RISKS ASSOCIATED WITH ACQUISITIONS.

         As part of its business strategy, the Company expects to make
acquisitions of, or significant investments in, businesses that offer
complementary marketing communication services, products and technologies.  Any
such future acquisitions or investments would be accompanied by the risks
commonly encountered in acquisitions of businesses.  Such risks include, among
other things, the difficulty of assimilating the operations and personnel of
the acquired businesses, the potential disruption of the Company's ongoing
business, the inability of management to maximize the financial and strategic
position of the Company through the successful incorporation of acquired
personnel and clients, the maintenance of uniform standards, controls,
procedures and policies and the impairment of relationships with employees and
clients as a result of any integration of new management personnel.  In August
1996, the Company acquired Schell/Mullaney for consideration consisting of an
initial payment, in Common Stock of the Company, of $5 million and additional
future consideration of up to $9 million in Common Stock of the Company if
certain operating results are achieved in 1997 and 1998.  In January 1997, the
Company acquired the assets of Donovan & Green for consideration consisting of
an initial cash payment of $5.15 million and the right to receive $4.83 million
in cash and Common Stock of the Company over the next three fiscal years and up
to an additional $6.67 million cash and Common Stock of the Company over the
next four fiscal years contingent on attainment of certain financial goals.
Also in January 1997, the Company acquired M&S for consideration consisting of
841,291 shares of Common Stock which as of the closing of the acquisition had
an approximate value of $24.0 million.  In March 1997, the Company completed
the acquisition of EPG for $6.5 million in cash and Common Stock of the
Company, and the contingent right to future payments of up to $10 million in
cash and stock if certain financial performance goals are met, and certain
additional payment if such goals are exceeded.  The Company is also negotiating
with other potential acquisition targets.  The Company expects that future
acquisitions, if any, could provide for consideration to be paid in cash, stock
or a combination of cash and stock.  There can be no assurance that the
Company's prior acquisitions or any other potential acquisitions will not have a
material adverse effect on the Company's business, financial condition and
operating results.





                                      -5-
<PAGE>   7
UNCERTAIN ADOPTION OF INTERNET AS A MEDIUM OF COMMERCE AND COMMUNICATIONS;
DEPENDENCE ON THE INTERNET.

         The Company's ability to derive revenues from new media solutions will
depend in part upon a robust industry and the infrastructure for providing
Internet access and carrying Internet traffic. The Internet may not prove to be
a viable commercial marketplace because of inadequate development of the
necessary infrastructure, such as a reliable network backbone or timely
development of complementary products, such as high speed modems. Because
global commerce and online exchange of information on the Internet and other
similar open wide area networks are new and evolving, it is difficult to
predict with any assurance whether the Internet will prove to be and remain a
viable commercial marketplace.  Moreover, critical issues concerning the
commercial use of the Internet (including security, reliability, cost, ease of
use and access, and quality of service) remain unresolved and may impact the
growth of Internet use. There can be no assurance that the Internet will become
a viable commercial marketplace. If the necessary infrastructure or
complementary products are not developed, or if the Internet does not become a
viable commercial marketplace, the Company's business, operating results and
financial condition could be materially adversely affected.

PROJECT PROFIT EXPOSURES.

         The Company generates the substantial majority of its revenues through
project fees on a fixed fee for service basis. The Company assumes greater
financial risk on fixed-price type contracts than on either time-and-material
or cost-reimbursable contracts. Failure to anticipate technical problems,
estimate costs accurately or control costs during performance of a fixed-price
contract may reduce the Company's profit or cause a loss.
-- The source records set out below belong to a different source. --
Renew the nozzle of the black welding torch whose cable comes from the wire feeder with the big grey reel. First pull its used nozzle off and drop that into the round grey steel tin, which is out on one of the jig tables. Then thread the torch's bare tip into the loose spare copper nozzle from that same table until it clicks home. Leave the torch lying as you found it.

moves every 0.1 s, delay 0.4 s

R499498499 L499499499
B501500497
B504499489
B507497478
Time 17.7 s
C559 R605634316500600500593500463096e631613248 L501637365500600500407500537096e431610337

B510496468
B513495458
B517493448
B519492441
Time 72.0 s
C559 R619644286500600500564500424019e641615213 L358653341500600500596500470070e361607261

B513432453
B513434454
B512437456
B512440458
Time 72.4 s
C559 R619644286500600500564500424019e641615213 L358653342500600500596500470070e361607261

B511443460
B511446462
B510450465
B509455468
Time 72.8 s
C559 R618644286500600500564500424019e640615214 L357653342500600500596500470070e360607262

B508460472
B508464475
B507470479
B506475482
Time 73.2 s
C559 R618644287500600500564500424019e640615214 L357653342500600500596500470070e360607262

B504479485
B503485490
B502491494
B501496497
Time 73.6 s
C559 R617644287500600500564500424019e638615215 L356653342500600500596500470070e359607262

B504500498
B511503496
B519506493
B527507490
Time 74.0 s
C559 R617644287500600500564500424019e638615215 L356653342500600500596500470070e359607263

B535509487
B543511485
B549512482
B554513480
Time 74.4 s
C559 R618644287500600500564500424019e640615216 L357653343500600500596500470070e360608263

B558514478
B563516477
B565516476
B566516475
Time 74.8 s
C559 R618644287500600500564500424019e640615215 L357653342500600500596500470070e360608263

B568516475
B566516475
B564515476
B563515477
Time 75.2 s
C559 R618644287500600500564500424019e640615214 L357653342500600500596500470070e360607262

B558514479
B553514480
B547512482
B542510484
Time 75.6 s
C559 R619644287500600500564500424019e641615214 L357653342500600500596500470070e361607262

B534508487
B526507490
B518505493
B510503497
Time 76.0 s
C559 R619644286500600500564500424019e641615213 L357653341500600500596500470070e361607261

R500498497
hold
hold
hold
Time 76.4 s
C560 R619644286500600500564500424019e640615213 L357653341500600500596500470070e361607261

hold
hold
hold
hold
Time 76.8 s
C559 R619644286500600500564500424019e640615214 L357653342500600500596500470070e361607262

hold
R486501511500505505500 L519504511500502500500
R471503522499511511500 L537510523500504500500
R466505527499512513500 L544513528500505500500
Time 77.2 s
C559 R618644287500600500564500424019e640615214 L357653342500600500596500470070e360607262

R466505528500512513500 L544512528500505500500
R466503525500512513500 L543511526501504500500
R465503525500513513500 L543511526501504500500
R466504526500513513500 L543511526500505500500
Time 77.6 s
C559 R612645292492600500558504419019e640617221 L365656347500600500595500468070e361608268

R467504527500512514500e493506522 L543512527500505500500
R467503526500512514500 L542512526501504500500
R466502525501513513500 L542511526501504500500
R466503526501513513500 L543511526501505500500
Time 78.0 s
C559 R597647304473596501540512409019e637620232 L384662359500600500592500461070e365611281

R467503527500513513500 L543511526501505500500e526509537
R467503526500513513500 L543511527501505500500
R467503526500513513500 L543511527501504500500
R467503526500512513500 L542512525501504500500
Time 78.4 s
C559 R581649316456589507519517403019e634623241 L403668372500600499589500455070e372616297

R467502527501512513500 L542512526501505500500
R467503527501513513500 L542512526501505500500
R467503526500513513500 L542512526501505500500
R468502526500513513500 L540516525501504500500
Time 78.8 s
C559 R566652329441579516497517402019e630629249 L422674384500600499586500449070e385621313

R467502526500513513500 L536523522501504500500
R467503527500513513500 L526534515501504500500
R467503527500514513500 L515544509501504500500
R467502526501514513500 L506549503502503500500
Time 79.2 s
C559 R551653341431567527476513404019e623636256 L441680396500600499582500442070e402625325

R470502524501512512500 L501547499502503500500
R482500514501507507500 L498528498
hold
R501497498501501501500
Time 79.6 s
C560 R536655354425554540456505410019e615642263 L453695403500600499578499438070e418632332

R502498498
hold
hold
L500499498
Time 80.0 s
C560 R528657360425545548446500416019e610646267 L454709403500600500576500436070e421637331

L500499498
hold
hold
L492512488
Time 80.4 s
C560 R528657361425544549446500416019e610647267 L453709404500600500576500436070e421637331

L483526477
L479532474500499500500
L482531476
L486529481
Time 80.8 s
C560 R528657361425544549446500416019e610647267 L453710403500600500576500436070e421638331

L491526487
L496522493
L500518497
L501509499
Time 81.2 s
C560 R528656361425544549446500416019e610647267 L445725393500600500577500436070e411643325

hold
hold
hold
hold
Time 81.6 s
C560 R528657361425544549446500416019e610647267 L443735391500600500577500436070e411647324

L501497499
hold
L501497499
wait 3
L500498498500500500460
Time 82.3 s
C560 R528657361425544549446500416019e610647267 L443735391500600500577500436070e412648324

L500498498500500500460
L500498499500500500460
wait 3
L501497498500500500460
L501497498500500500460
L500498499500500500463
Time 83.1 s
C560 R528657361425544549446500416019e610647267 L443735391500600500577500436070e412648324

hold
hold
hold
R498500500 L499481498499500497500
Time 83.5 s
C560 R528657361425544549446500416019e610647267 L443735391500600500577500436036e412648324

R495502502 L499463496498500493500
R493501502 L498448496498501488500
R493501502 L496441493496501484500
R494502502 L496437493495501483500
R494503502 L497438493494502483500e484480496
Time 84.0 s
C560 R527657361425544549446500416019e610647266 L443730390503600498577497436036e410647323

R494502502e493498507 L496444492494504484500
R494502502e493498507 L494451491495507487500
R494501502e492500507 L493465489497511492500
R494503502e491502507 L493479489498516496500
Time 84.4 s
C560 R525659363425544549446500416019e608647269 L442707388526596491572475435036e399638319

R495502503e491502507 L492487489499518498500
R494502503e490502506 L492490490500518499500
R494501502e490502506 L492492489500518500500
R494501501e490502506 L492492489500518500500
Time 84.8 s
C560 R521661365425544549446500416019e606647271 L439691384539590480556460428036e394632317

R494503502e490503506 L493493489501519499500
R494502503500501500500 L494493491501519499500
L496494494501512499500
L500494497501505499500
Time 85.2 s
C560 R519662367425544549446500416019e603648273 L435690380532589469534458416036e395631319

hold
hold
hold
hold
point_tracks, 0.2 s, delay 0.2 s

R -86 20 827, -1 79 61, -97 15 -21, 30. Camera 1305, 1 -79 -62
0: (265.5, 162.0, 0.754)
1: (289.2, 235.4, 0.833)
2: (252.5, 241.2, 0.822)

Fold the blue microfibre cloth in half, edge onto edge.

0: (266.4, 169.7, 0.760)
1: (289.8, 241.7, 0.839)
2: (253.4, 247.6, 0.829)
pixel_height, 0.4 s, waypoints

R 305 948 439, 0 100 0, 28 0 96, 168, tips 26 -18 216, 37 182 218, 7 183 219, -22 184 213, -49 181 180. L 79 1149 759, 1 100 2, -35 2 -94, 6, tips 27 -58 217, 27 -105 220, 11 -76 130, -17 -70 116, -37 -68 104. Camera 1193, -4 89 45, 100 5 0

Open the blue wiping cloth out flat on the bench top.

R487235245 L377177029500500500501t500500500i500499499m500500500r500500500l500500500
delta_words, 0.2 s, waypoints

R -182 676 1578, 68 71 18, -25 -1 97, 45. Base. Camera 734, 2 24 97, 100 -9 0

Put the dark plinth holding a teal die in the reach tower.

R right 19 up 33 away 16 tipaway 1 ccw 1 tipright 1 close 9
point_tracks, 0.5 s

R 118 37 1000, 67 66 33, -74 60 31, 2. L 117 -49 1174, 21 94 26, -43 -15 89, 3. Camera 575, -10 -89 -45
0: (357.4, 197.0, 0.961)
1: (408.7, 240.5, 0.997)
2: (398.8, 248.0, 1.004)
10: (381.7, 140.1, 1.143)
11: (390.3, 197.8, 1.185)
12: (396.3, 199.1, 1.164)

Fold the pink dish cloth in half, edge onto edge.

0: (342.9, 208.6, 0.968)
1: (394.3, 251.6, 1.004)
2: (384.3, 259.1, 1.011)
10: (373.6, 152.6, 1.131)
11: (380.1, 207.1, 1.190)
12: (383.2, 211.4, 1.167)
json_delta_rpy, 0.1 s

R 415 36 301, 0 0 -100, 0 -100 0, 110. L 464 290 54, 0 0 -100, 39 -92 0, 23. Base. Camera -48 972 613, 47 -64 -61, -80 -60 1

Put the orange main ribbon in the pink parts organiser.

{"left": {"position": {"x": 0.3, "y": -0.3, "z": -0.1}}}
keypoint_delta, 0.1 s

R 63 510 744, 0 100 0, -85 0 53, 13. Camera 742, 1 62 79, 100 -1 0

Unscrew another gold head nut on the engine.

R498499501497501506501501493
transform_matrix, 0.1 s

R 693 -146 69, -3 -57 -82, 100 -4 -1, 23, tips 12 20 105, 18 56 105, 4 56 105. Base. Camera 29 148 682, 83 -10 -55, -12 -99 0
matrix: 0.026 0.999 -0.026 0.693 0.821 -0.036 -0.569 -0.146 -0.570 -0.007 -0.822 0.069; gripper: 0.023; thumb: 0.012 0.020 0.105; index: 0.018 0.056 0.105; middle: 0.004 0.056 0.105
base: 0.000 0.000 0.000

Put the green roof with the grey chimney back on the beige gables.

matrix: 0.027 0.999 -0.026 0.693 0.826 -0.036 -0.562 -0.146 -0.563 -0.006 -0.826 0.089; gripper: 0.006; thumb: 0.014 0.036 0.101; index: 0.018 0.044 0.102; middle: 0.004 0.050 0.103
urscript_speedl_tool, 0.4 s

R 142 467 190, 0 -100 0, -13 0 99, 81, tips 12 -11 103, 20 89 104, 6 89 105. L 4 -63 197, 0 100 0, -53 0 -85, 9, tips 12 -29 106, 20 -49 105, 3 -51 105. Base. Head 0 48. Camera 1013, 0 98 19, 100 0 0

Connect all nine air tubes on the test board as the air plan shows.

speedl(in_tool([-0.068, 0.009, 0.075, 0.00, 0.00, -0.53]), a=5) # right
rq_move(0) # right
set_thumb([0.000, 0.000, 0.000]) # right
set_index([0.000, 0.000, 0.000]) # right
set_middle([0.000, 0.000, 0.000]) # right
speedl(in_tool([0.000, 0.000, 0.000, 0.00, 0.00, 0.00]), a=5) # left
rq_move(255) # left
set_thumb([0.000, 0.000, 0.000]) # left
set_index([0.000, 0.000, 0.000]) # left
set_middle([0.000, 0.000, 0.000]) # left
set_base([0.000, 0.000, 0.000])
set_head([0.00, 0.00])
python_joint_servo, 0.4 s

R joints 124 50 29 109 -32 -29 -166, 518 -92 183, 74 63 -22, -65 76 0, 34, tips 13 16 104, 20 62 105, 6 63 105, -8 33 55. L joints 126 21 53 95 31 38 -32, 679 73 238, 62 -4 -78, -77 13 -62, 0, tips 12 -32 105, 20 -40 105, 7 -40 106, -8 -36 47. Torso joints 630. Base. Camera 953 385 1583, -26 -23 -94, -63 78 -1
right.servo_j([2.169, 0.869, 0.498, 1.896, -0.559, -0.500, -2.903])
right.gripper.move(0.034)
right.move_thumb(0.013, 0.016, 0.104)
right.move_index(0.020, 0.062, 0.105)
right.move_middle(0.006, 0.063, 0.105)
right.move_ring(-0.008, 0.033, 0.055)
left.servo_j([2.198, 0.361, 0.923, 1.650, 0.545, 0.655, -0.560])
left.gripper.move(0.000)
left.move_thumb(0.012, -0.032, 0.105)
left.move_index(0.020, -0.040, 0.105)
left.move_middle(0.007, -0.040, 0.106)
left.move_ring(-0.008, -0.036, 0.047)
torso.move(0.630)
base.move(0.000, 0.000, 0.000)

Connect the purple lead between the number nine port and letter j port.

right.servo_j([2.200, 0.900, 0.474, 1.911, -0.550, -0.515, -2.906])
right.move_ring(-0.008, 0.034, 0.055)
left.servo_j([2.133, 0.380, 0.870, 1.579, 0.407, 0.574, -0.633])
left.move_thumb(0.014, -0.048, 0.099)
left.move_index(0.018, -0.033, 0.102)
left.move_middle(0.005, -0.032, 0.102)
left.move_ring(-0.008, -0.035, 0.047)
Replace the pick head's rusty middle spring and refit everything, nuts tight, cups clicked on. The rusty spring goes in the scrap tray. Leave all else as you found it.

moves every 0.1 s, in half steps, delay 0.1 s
Although the majority
of the Company's projects typically last four to six weeks and therefore each
individual short- term project creates less exposure than a long-term
fixed-price contract, in the event the Company does not accurately anticipate
the progress of a number of significant revenue-generating projects it could
have a material adverse effect on the Company's business, operating results and
financial condition.

CONFLICTS OF INTEREST.

         Conflicts of interest are inherent in certain segments of the
marketing communications industry, particularly in advertising. The Company has
in the past and will in the future be unable to pursue potential advertising
and other opportunities because such opportunities will require the Company to
provide services to direct competitors of existing Company clients. In
addition, the Company risks alienating or straining relationships with existing
clients each time the Company agrees to provide services to even indirect
competitors of existing Company clients.  Conflicts of interest may jeopardize
the stability of revenues generated from existing clients and preclude access
to business prospects, either of which developments could have a material
adverse effect on the Company's business, financial condition and operating
results.

MARKET ACCEPTANCE OF THE COMPANY'S APPROACH; SERVICE DEVELOPMENT; RAPID
TECHNOLOGICAL CHANGE.

         The Company provides an integrated approach to meet the marketing
communications needs of its clients.  To compete successfully against
specialized service providers, the Company believes that its products and
services in each marketing communication discipline will need to be competitive
with the services offered by the firms that specialize in each discipline.
There can be no assurance that the Company will be successful in providing
competitive solutions to clients in each of its integrated marketing
communication services and products. Failure to do so could result in the loss
of existing customers or the inability to attract and retain new customers,
either of which developments could have a material adverse effect on the
Company's business, financial condition and operating results.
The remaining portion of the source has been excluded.